(No.18) Vince Allan Jensen

2.3K 260 273
                                    

"Seni kıracak bir şey yapmak istememiştim, özür dilerim." Ses gelmediğinde birkaç kere duvara vurmuştu. "Eğer duvara vurursan gelirim demiştin." Şansını birkez daha denedi.

Gelen olmamıştı.

Sabahın ilk ışıkları evine vurmaya başladığında yan dairesinde bir hareketlilik duymak için bilgisayar sesini en aza indirdi.

Birkaç saat sonra, ilk önce bir kapı sertçe duvara vurdu ve sonra kahve makinesinin gürültülü sesi geldi. Louis, onun adım seslerini duyuyordu, bir süre telefonda konuştu ve bu süre içerisinde Harry'nin kahvesi hazırlanmıştı.

Yirmi dakika içerisinde yan dairenin kapısı açıldı. Louis, hızla bilgisayarını yan tarafına atarken yatağından zıplayarak kalktı. Kapıyı açtığında Harry botlarını giyiyordu.

"Günaydın, nasılsın? Dün gece niye gittin? Seni kırdıysam üzgünüm."

Harry botlarıyla işini bittirdiğinde, üzerini düzeltti. "Beni kırmak mı? Hayır, kırılmam için ortada bir neden yoktu." Çantasını omzuna asarken yüzünde bir gülümseme oluştu. "Yoksa var mıydı?"

Louis'nin kaşları havaya kalkarken, elini hava da olumsuz anlamda sallamıştı. "Hayır tabii ki de yoktu."

Harry, anahtarını çantasının açık gözünden içeri yollarken merdivenlere yönelmişti. "Akşam bir randevum var ama duş almak için uğramayı düşünüyorum. Yani, akşam görüşürüz."

O, merdivenlerden inerken Louis arkasından el salladı.

"...Sonra Niall, adama 'bu yaptığınız çok uygunsuz.' dedi."

Louis, Liam'ın Niall'la beraber gittiği İsviçre tatilinde yaşadığı olaya kahkaha atarken, bir yandan elinde ki biranın dökülmemesi için dikkat ediyordu.

Sabah Harry'yi geçirdikten sonra olan şeyler şunlardı; Louis, ilk önce sabah birkaç saat daha uyumuştu ve Zayn'le beraber, bir kafede kahvaltı yaptıktan sonra çalıştığı yerin haftalık temizlik sırası kendisine gelmiş Zayn'e yardım etmek için bara geçmişti.
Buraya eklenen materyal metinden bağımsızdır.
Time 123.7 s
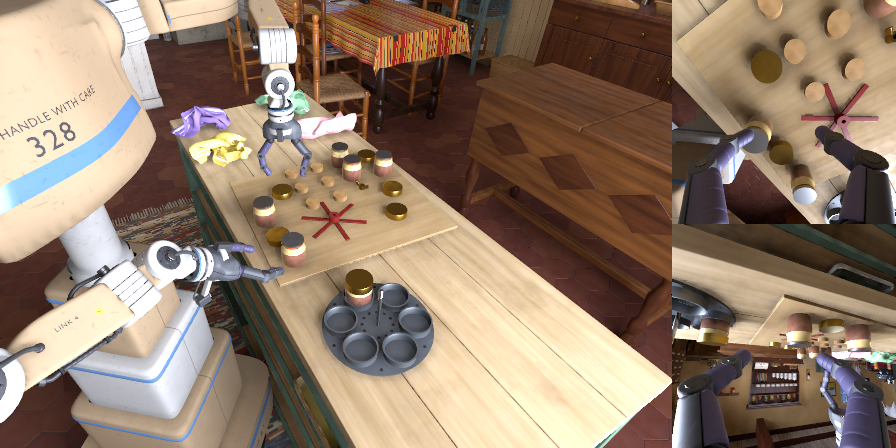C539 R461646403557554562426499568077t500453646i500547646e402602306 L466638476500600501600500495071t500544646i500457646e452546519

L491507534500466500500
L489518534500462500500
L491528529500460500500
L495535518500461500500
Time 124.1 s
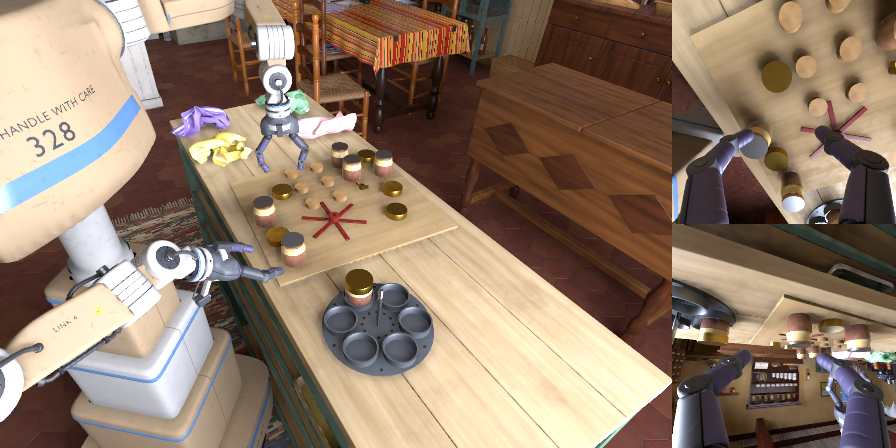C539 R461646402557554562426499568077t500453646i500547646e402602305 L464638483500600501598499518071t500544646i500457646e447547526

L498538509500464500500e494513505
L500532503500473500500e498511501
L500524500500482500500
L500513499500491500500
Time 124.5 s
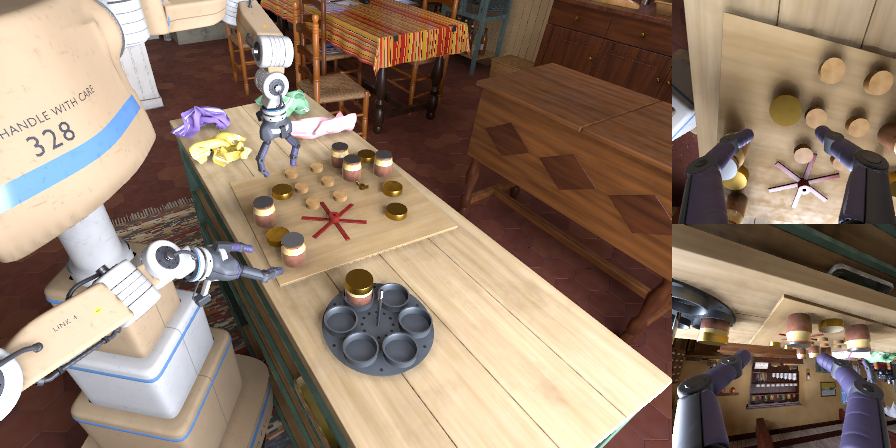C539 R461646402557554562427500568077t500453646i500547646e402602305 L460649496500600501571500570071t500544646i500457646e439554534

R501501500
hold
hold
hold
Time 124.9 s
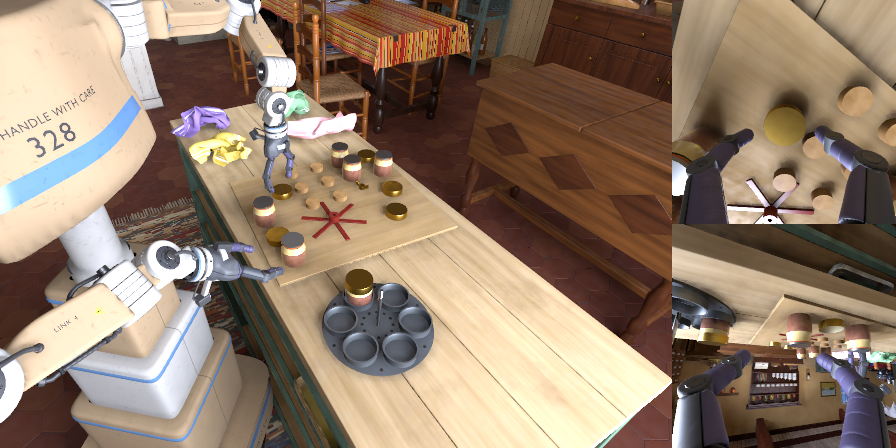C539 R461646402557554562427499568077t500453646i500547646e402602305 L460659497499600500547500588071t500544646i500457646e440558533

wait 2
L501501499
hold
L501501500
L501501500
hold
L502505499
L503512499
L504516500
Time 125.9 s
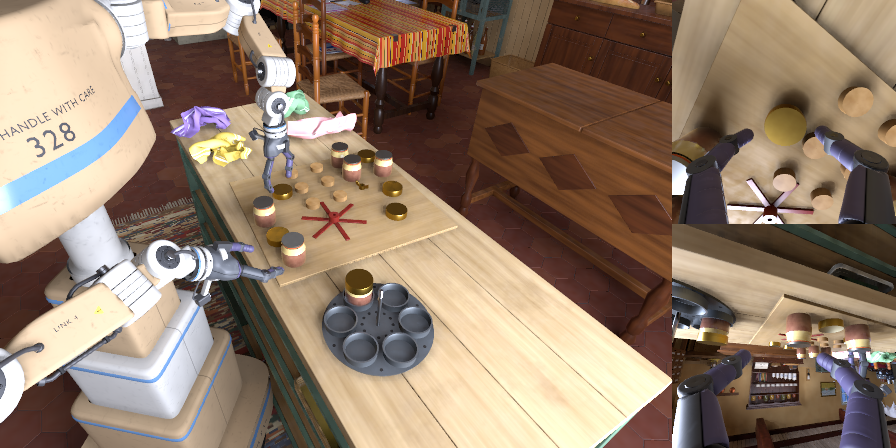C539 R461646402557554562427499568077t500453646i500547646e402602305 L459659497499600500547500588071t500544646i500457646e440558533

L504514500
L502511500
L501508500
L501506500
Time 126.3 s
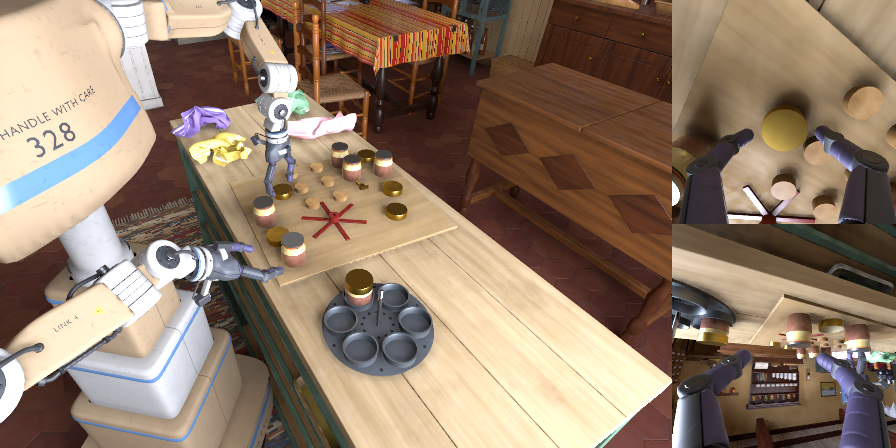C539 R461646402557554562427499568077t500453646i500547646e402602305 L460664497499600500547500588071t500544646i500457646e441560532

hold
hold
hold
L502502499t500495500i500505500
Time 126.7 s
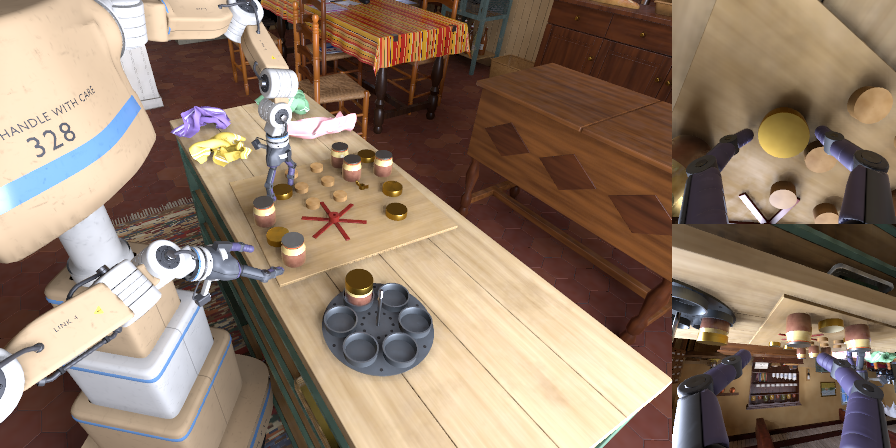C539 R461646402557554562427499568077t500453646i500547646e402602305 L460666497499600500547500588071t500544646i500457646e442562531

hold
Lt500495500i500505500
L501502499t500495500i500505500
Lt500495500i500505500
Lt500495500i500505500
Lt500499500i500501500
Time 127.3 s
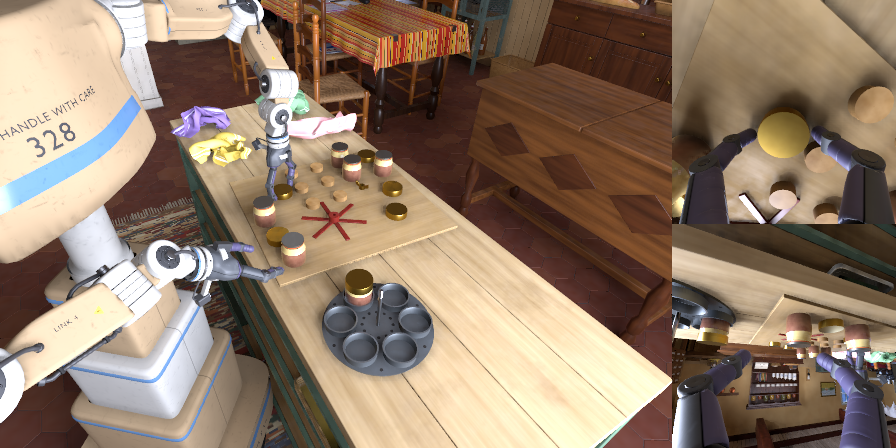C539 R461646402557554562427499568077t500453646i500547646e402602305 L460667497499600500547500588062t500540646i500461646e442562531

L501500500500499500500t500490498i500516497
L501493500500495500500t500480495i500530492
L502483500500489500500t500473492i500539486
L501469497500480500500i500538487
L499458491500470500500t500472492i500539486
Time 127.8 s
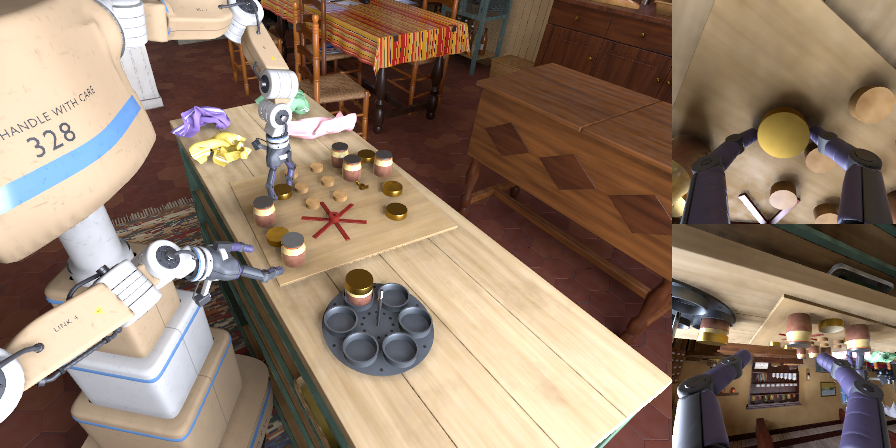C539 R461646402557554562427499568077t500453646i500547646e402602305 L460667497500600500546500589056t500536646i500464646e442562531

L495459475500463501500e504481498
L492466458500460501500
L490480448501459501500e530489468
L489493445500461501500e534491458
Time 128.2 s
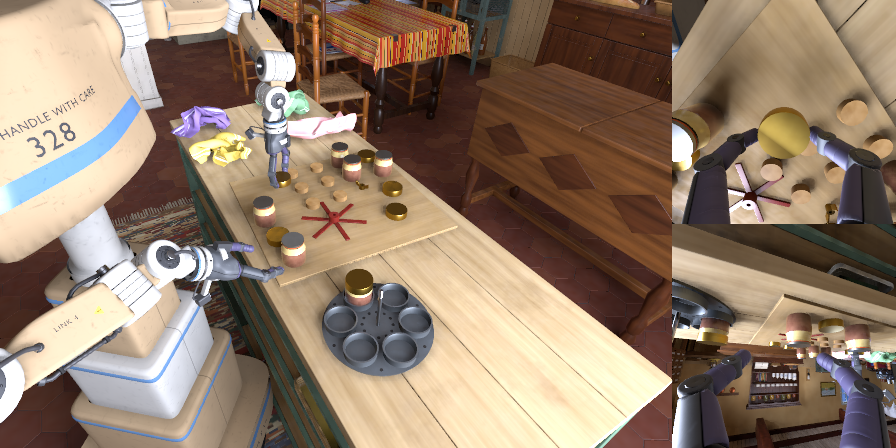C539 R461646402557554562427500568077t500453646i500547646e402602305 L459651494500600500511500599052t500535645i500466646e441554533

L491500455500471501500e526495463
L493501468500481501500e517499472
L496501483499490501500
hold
Akşam saatlerine doğru telefonuna aldığı Liam'dan gelen arama da evine gelmek istediğini söylemişti. Zayn, uzun süredir parasını biriktirerek aldığı motorla kendisini eve bıraktığında, evinin karşısında ki marketten yiyecek ve içecek birkaç şey alıp dairesini üstten temizlemiş ve Liam'a evini tarif ettikten on dakika sonra Liam kapısının önünde belirmişti.

"Ama adam, Niall'ı duymamış gibi yanımızdan geçip gitti."

Louis'nin sesli kahkahası, anahtar sesiyle kesilmişti. İlk önce uzun silüet kapının aralığından girdi ve sonra meraklı bakışlar ikisini buldu.

"Hey, gelsene." Louis, birasını sehpanın üzerine bırakırken ayağa kalkmıştı. Liam'ın arkasını dönüp kapı eşiğinde dikilen adamı görmesiyle yüzü asılmıştı.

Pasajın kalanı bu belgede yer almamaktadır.